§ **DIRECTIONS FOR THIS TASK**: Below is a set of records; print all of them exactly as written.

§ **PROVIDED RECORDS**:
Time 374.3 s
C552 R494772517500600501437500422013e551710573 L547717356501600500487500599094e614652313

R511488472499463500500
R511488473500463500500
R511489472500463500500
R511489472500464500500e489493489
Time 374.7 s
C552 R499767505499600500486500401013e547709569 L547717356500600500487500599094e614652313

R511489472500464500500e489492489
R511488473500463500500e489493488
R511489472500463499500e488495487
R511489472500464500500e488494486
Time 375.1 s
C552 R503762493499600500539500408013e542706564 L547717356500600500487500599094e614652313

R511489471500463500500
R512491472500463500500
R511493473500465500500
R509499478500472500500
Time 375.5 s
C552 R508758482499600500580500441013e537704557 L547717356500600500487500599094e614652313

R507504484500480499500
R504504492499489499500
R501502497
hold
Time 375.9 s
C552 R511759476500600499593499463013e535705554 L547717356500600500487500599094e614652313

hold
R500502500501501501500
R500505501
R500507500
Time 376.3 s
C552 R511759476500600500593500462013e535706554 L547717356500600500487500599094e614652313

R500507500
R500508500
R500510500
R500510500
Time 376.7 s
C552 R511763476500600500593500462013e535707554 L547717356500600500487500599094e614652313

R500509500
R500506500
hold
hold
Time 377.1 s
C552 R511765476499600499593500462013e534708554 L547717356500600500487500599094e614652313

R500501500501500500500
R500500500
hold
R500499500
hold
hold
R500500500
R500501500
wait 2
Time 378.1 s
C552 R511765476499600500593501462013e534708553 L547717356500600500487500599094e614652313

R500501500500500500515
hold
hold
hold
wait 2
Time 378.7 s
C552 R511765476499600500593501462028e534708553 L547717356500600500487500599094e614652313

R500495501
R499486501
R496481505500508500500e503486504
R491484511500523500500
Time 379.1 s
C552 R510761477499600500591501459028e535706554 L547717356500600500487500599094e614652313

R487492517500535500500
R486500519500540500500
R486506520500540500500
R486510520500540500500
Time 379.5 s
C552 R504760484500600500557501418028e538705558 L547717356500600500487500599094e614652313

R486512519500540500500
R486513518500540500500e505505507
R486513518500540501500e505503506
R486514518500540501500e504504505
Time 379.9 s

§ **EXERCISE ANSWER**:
Time 374.3 s
C552 R494772517500600501437500422013e551710573 L547717356501600500487500599094e614652313

R511488472499463500500
R511488473500463500500
R511489472500463500500
R511489472500464500500e489493489
Time 374.7 s
C552 R499767505499600500486500401013e547709569 L547717356500600500487500599094e614652313

R511489472500464500500e489492489
R511488473500463500500e489493488
R511489472500463499500e488495487
R511489472500464500500e488494486
Time 375.1 s
C552 R503762493499600500539500408013e542706564 L547717356500600500487500599094e614652313

R511489471500463500500
R512491472500463500500
R511493473500465500500
R509499478500472500500
Time 375.5 s
C552 R508758482499600500580500441013e537704557 L547717356500600500487500599094e614652313

R507504484500480499500
R504504492499489499500
R501502497
hold
Time 375.9 s
C552 R511759476500600499593499463013e535705554 L547717356500600500487500599094e614652313

hold
R500502500501501501500
R500505501
R500507500
Time 376.3 s
C552 R511759476500600500593500462013e535706554 L547717356500600500487500599094e614652313

R500507500
R500508500
R500510500
R500510500
Time 376.7 s
C552 R511763476500600500593500462013e535707554 L547717356500600500487500599094e614652313

R500509500
R500506500
hold
hold
Time 377.1 s
C552 R511765476499600499593500462013e534708554 L547717356500600500487500599094e614652313

R500501500501500500500
R500500500
hold
R500499500
hold
hold
R500500500
R500501500
wait 2
Time 378.1 s
C552 R511765476499600500593501462013e534708553 L547717356500600500487500599094e614652313

R500501500500500500515
hold
hold
hold
wait 2
Time 378.7 s
C552 R511765476499600500593501462028e534708553 L547717356500600500487500599094e614652313

R500495501
R499486501
R496481505500508500500e503486504
R491484511500523500500
Time 379.1 s
C552 R510761477499600500591501459028e535706554 L547717356500600500487500599094e614652313

R487492517500535500500
R486500519500540500500
R486506520500540500500
R486510520500540500500
Time 379.5 s
C552 R504760484500600500557501418028e538705558 L547717356500600500487500599094e614652313

R486512519500540500500
R486513518500540500500e505505507
R486513518500540501500e505503506
R486514518500540501500e504504505
Time 379.9 s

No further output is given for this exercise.